Sabas Familie ist eigentlich christlich. Ihre Mutter hat immer darauf bestanden, dass sie englisch lernt, dass sie amerikanische und englische Literatur liest. Das tut sie auch weiterhin. Dazu kommt Pop- und Rockmusik, für die sich auch Reza interessiert. Er kann zwar kein Englisch, hört aber allen Liedern, die sie beide lieben, so oft, dass er sie danach auf der Seta spielen kann. Natürlich ist solche Musik und solche Literatur verboten – ein ständiger Balanceakt ist nötig, um nicht entdeckt zu werden. Zumindest nicht von den Leuten, die tatsächlich Strafen verhängen können. Der Vater Sabas hält die Türen seines großen Hauses gastfreundlich offen für alle – auch für den Mullah, der hier sein Opium bekommt, seinen Alkohol. Diese Verbindung schützt die Familie. Die Frauen des Dorfes kümmern sich um Saba. Alle Khanoms kommen im Laufe des Buches zu Wort und verleihen ihrer Meinung zu Saba und ihrer Familie Ausdruck – ihre Ansichten decken sich nicht mit denen Sabas und bringen so eine andere Interpretation des Geschehens ins Spiel.
Es ist ein berührendes Buch. Sabas Blick geht immer weg von dem Iran, in dem sie leben muss, übers Meer, nach Amerika oder zurück in die Zeit vor der Revolution, als das Leben einfacher, lockerer war und sie noch Mutter und Schwester hatte. Die Sehnsucht nach ihrer Schwester bestimmt das, was sie erzählt. Ihre Geschichten über das Leben ihrer Schwester in Amerika speisen sich aus der Lektüre der alten Zeitschriften,der Bücher, aus den Filmen und Songs.

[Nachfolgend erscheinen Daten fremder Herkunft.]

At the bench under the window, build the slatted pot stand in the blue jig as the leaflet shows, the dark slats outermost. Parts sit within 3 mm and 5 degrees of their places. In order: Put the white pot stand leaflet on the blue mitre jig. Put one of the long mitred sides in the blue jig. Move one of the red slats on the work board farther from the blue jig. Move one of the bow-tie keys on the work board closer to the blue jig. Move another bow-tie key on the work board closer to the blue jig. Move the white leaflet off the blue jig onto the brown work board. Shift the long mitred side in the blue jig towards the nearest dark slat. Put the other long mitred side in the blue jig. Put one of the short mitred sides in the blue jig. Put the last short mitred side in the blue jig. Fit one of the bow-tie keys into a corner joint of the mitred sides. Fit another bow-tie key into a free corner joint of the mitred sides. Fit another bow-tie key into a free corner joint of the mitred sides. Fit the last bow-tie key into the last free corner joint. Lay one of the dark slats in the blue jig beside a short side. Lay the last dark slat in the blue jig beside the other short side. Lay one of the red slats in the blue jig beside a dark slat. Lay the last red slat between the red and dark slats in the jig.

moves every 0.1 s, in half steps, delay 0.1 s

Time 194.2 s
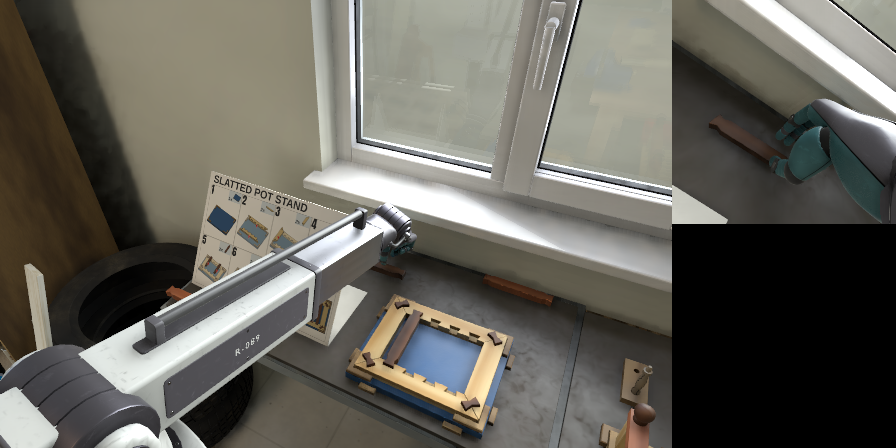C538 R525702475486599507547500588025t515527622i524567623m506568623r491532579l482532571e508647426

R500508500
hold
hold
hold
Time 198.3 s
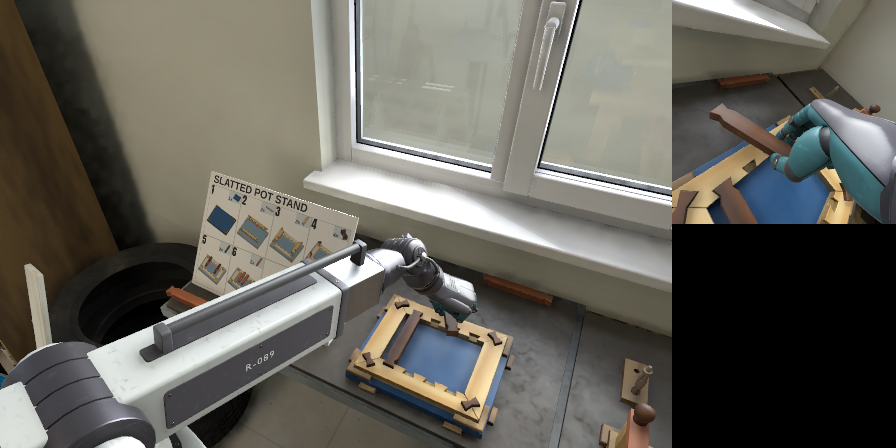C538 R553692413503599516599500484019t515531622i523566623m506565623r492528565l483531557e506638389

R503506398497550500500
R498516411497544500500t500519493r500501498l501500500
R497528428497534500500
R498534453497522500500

Der Einblick in die Vorgehensweise der Sittenpolizei ist nichts für schwache Nerven. Saba und ihre Freundin Ponneh machen jede auf ihre Weise Bekanntschaft mit der Macht der Männer über die Körper der Frauen. Der andere Blick geht auf das einfache Leben der Menschen in der Provinz Gilan, auf ihren Zusammenhalt, ihre Traditionen, ihre Geschichten, die in ihrem Leben eine große Rolle spielen.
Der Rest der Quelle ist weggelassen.